Только вот проклятие извратило эту добродетель, превратив в прямую противоположность.
— Дайте ему уйти, но выкажите расположение его клану… выдерните у него зубы медленно и нежно, и дело будет сделано.
Кэсерил посмотрел на Бетрис, которая внимательно слушала разговор. Да, она наверняка потом поделится всем услышанным с Исель.
Бергон и Исель в другой комнате встали. Она положила ладонь на его протянутую к ней руку; они бросили друг на друга застенчивые взгляды, не оставшиеся незамеченными ими обоими, и направились к ожидавшей их компании. Принц и принцесса выглядели настолько довольными, как Кэсерилу даже не мечталось.
— Наследница Шалиона, — произнесла Исель и сделала паузу.
— И наследник Ибры, — добавил Бергон.
— Рады всем сообщить, что мы обменяемся брачными клятвами, — торжественно продолжила Исель, — перед богами и перед нашими благородными ибранскими гостями и горожанами…
— В храме Тариона, послезавтра в полдень, — закончил Бергон.
Слушатели разразились радостными криками и поздравлениями. И — Кэсерил не сомневался — подсчётами, успеет ли враг прибыть сюда до послезавтра. Не успеет! Теперь следовало перейти к тщательной подготовке. Как только Исель окажется освобождённой от проклятия, время будет работать на неё. С каждым днём число её сторонников будет расти. С чувством огромного облегчения Кэсерил откинулся на спинку кресла и поморщился от боли, когда живот стиснул очередной спазм.
На следующий день, среди суеты совершенно обезумевших в предсвадебной горячке дворцовых слуг, Кэсерилу казалось, что он единственный человек, которому нечего делать. Исель прибыла в Тарион только с теми вещами, которые были на ней надеты; вся корреспонденция и бухгалтерские книги остались в Кардегоссе. Когда же он пошёл к ней, чтобы узнать, будут ли какие-нибудь распоряжения, то обнаружил в её покоях целую толпу близких к истерике камеристок под руководством тёти-провинкары. Все сновали туда-сюда, принося и унося свёртки тканей, нитки, иголки и прочие необходимые предметы.
Исель высунула голову из вороха шёлковых складок и оборок и, задыхаясь, простонала:
— Вы только что вернулись, проскакав ради меня более восьмисот миль. Идите отдыхать, Кэсерил.
Она послушно вытянула руку, чтобы одна из женщин могла примерить рукав.
— Нет, лучше составьте два письма с объявлением о моей свадьбе, чтобы в канцелярии моего дяди с них сняли копии. Одно письмо для всех провинкаров Шалиона, другое — для старших настоятелей всех храмов. Что-нибудь такое, что они могли бы прочесть своим людям. Это замечательное, спокойное занятие. Когда у вас на руках будут все семнадцать, нет — шестнадцать…

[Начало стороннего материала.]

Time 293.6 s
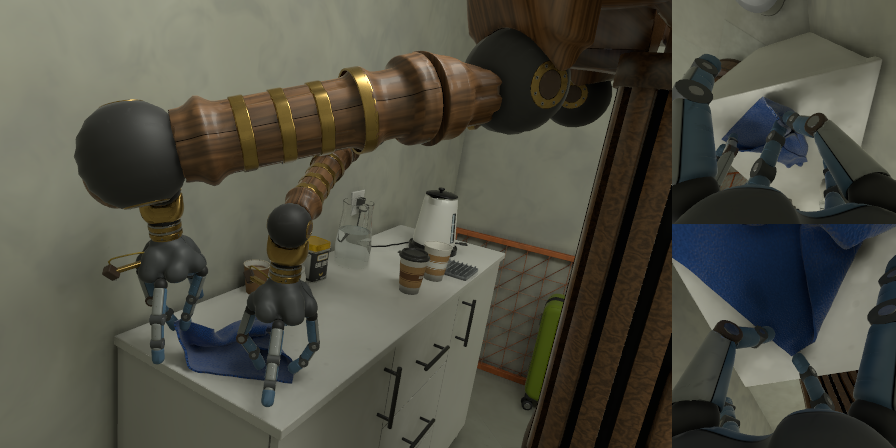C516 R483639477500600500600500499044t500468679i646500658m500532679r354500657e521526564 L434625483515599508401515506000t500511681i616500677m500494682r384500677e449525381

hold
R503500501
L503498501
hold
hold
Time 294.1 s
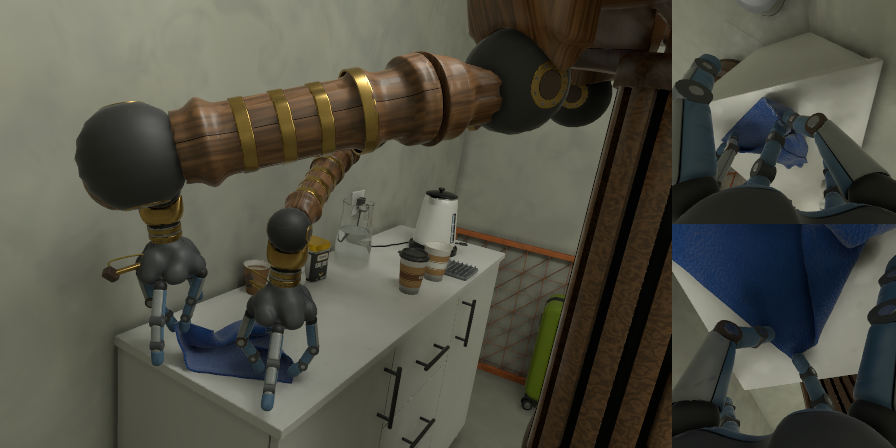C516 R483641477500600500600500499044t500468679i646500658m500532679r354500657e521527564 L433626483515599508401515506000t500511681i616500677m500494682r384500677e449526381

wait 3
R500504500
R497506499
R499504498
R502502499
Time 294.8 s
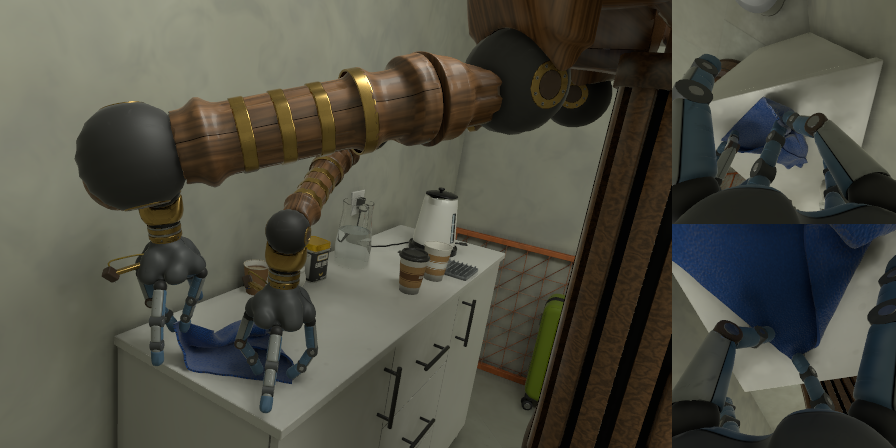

— Семнадцать, — поправила её тётя откуда-то из-за шёлковых волн. — Твой дядя захочет одно для архива канцелярии. Стой ровно.
— Когда все они будут готовы, отложите их. Мы с Бергоном подпишем все завтра после церемонии, и вы тогда проследите, чтобы они были разосланы по назначению, — и она решительно кивнула, вызвав недовольство другой женщины, подгонявшей вырез горловины.
Кэсерил удалился из покоев Исель, прежде чем раздражённые камеристки начали втыкать в него иголки, и ненадолго задержался на галерее, опершись на перила. День был чудесный, ясный, уже дышавший весной. Небо было чистое, бледно-голубого цвета. Мягкий солнечный свет заливал выложенный новенькими плитами двор, на котором вокруг только что заработавшего фонтана садовники устанавливали кадки с цветущими апельсиновыми деревьями. Кэсерил остановил проходившего мимо слугу и попросил поставить письменный стол прямо во дворе, на солнышке. А ещё — уютное кресло с толстой подушкой, потому что, хотя в голове Кэсерила впечатления и воспоминания о проделанных восьмистах милях уже начинали стираться, задница его, похоже, отлично помнила каждую из них. Он откинулся на спинку, подставил лицо солнечным лучам и, закрыв глаза, начал мысленно составлять письма. Затем Кэсерил быстро написал их и передал результаты своего труда клерку канцелярии, чтобы тот сделал нужное количество копий куда более удобочитаемым почерком, чем его собственный. Завершив сие мирное и спокойное дело, Кэсерил снова откинулся в кресле и закрыл глаза.